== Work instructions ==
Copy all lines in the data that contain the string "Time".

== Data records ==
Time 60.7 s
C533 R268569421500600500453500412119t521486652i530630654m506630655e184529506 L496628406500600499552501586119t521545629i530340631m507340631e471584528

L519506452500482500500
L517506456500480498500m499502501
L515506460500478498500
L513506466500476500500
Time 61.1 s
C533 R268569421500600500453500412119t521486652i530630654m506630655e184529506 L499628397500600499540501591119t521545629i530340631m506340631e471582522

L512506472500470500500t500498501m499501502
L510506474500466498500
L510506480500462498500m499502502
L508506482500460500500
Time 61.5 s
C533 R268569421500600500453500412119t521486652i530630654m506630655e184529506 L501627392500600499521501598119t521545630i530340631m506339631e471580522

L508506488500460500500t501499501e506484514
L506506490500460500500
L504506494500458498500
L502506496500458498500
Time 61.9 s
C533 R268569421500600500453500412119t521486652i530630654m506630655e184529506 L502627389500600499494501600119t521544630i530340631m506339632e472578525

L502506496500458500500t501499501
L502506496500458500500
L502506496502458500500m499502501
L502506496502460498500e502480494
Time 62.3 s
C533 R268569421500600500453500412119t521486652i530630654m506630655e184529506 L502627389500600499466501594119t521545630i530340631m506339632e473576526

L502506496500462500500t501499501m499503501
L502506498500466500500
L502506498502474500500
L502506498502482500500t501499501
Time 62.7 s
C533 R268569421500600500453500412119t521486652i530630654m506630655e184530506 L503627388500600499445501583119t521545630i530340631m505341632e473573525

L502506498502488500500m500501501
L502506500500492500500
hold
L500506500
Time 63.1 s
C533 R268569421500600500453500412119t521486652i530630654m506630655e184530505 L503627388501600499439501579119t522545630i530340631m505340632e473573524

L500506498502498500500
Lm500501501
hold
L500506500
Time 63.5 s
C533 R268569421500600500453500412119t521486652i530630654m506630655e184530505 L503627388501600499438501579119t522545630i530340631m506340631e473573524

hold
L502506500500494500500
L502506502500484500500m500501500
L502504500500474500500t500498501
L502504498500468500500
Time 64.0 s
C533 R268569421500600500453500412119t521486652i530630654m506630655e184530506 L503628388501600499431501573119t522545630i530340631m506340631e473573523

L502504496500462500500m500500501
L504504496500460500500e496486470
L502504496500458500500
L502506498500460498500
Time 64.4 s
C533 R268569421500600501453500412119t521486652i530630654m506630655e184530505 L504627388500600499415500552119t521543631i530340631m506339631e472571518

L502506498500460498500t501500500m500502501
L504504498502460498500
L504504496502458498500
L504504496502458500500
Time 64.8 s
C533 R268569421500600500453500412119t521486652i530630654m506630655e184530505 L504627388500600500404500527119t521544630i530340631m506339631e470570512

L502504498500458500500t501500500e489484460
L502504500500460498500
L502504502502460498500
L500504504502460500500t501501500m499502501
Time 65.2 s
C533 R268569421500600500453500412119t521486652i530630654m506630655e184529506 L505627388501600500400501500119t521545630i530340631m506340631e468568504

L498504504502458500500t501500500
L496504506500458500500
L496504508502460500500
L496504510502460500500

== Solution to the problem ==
Time 60.7 s
Time 61.1 s
Time 61.5 s
Time 61.9 s
Time 62.3 s
Time 62.7 s
Time 63.1 s
Time 63.5 s
Time 64.0 s
Time 64.4 s
Time 64.8 s
Time 65.2 s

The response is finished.